Feline blood groups prevalence?

Answer 22

-Amongst domestic shorthairs: 77-95+% of cats are type A. <5-17% of cats are type B. <1-6% of cats are type AB.
-Frequency of blood types can vary between breeds and countries: Siamese are all type A. High frequency of type B in British Shorthair and Devon Rex. ~20% of Ragdolls have type AB in some studies.

Question 23

Feline blood groups genotyping?

Answer 23

-Recessive variants in CMAH result in type B cats: a number of SNPs associated with type B, including G139A (common) and C136T (pix mutation).
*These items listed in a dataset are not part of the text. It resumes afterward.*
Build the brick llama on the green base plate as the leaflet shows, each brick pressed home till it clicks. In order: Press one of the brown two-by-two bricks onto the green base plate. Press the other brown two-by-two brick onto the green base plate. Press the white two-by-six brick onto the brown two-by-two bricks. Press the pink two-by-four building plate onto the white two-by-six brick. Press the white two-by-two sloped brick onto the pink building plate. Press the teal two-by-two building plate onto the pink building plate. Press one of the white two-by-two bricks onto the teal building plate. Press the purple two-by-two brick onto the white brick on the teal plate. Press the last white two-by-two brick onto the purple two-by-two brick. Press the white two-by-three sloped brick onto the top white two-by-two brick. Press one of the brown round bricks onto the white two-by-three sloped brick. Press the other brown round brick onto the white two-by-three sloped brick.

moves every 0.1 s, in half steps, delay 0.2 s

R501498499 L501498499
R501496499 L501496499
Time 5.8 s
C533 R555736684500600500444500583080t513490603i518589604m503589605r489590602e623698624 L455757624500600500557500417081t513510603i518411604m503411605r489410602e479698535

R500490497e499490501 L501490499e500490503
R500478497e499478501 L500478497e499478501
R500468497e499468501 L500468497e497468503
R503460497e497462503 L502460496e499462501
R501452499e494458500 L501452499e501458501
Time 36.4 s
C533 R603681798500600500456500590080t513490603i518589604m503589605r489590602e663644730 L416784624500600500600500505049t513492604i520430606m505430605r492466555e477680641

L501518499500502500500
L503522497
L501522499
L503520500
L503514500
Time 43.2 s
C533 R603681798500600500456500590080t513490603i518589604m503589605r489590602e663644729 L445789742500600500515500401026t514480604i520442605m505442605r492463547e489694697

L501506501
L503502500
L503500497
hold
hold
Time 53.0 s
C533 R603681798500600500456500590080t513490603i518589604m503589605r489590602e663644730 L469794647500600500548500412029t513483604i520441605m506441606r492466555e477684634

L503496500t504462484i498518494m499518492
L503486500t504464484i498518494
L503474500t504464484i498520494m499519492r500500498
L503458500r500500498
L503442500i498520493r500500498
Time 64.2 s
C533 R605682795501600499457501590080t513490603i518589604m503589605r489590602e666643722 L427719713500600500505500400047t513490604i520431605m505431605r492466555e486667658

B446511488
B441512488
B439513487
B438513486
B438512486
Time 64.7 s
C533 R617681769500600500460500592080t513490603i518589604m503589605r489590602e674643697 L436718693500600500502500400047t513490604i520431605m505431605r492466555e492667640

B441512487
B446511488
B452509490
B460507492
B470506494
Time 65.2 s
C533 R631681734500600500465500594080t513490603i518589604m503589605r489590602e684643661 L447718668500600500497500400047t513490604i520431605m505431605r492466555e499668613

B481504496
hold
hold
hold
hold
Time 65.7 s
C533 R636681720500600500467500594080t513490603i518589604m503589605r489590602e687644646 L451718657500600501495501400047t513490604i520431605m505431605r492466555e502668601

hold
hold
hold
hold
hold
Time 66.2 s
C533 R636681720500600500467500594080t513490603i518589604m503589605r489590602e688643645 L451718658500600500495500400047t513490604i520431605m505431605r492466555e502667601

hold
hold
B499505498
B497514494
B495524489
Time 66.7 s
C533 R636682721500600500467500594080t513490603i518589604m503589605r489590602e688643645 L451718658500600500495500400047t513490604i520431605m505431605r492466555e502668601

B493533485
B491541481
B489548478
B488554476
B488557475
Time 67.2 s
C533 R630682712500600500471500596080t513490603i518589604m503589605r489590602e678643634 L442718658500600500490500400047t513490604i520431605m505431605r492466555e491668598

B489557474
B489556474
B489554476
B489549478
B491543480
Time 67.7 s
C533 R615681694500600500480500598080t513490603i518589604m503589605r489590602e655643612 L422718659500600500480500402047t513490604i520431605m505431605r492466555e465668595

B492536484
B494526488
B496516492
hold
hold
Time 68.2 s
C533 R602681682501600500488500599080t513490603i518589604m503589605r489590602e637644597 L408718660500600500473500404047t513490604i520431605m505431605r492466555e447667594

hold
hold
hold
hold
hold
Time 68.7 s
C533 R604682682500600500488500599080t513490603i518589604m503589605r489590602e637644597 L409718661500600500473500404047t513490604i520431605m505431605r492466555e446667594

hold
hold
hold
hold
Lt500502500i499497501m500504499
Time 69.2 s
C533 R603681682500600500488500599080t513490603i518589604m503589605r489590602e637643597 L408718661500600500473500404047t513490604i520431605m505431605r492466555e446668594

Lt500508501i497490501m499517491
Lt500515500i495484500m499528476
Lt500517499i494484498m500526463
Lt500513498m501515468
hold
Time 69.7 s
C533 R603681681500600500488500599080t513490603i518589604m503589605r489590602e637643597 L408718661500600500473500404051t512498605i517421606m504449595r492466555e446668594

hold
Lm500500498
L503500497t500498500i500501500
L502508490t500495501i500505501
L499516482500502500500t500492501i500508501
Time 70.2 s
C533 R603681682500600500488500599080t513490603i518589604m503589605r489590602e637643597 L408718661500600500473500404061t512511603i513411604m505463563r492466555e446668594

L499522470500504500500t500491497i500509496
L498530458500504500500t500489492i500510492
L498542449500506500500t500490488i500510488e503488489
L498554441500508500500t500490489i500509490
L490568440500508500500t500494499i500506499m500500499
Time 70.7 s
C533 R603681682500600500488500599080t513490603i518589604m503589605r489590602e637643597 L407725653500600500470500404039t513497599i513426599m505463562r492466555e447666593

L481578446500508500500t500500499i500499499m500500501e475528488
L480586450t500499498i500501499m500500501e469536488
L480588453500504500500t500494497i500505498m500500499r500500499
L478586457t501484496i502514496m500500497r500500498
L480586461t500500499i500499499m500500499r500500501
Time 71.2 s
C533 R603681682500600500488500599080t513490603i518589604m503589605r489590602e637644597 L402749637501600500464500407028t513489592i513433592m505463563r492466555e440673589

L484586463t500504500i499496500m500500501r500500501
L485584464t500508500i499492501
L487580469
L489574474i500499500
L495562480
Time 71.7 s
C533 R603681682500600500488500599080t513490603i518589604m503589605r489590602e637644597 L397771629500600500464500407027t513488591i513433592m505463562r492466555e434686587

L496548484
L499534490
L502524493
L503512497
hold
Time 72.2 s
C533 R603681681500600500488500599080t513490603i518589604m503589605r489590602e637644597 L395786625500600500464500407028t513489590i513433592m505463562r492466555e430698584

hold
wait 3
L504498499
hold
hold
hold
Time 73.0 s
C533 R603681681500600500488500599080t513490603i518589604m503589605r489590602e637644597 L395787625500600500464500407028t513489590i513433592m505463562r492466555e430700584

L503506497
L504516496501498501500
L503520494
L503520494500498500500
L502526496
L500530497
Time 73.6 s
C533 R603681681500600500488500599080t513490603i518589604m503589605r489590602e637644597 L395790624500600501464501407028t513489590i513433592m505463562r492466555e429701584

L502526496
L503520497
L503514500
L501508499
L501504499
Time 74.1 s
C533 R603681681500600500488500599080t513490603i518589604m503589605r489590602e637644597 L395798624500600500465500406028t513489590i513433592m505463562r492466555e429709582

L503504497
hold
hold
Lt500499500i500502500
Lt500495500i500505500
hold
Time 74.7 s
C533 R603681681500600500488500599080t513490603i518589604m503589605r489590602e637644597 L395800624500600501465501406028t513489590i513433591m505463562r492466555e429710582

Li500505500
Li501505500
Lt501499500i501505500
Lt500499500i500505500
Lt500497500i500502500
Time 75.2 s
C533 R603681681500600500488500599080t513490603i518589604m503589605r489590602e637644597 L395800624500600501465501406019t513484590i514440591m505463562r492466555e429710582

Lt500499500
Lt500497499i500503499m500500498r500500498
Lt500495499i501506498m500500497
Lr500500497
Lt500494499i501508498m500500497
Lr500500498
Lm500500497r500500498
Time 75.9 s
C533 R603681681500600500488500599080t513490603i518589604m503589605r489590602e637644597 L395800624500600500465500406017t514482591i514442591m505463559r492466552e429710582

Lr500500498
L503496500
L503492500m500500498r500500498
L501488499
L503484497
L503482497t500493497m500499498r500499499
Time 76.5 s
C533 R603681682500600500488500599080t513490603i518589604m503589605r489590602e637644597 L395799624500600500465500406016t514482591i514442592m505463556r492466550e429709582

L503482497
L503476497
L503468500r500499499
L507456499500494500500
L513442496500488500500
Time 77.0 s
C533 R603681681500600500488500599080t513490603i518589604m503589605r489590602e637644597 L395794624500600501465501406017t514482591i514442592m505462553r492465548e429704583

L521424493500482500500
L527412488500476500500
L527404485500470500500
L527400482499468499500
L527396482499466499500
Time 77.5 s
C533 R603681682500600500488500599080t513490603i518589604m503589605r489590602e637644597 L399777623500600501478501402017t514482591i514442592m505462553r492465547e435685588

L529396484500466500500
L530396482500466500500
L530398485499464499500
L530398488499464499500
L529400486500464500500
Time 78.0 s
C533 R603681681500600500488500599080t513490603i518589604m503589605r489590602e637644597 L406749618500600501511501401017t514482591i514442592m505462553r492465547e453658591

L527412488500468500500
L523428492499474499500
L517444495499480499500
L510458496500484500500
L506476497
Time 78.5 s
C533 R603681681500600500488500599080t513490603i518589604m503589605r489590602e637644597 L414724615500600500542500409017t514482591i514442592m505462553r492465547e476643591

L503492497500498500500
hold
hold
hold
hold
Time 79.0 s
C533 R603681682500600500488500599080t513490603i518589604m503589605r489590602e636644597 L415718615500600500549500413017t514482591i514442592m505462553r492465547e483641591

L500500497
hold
These SNPs can be detected using sequencing.

Question 24

Canine blood groups?

Answer 24

-13 different loci, eight DEA (Dog Erythrocyte Antigen) types are recognized as international standards (not all can be diagnosed by anti-sera).
-These groups include DEA 1,3,4,5,7, and Dal.
-Naturally occurring antibody is found against DEA 3,5, and 7.
-Antibody-antigen interactions: DEA 1 (acute hemolytic transfusion reactions), DEA 3, 5, and 7 (permanent red blood cell sequestration, loss in 3-5 days), DEA 4 (no effect in vitro).

Question 25

Blood groups in other species?

Answer 25

Horse: Comeplex (7 systems- A, C, D, K, P, Q, and U). The two most potent antigens are Aa and Qa. Horses do not normally have alloantibodies from birth. Cattle: Complex ( 12 different systems, and each system can have many alleles. Groups of alleles act as multiple antigenic determinants and are called phenogroups).

Question 26

Neonatal isoerythrolysis?

Answer 26

-Mechanisms: The Dam produced antibodies against the offspring's RBC. A newborn absorbs these antibodies from the colostrum within the first 24-48 hours following birth. Life-threatening haemolysis occurs. -Mainly a problem in the horse and cat: horse (mating a group Aa positive foal (usually requires prior exposure). Cat (mating a type B queen to a type A stud cat, producing type A kitten(s). NB: this can happen at first mating).

Question 27

Avoiding neonatal isoerythrolysis?

Answer 27

-Assess potential- blood type breeding animals if: history of neonatal isoerythrolysis. In cats, if the breed has a high incidence of type B (e.g., BSH; Devon Rex). -Reduce risk- avoid combinations with potential to mismatch: Mate Aa negative stallions with Aa negative mares. Mate type B queens to type B stud cats (but this is a faff, makes type B cats 'less desirable', and limits gene pools). -Assess risk-test offspring at birth: safe offspring treated as normal. At risk offspring hand-reared for 24-48 hours or fostered.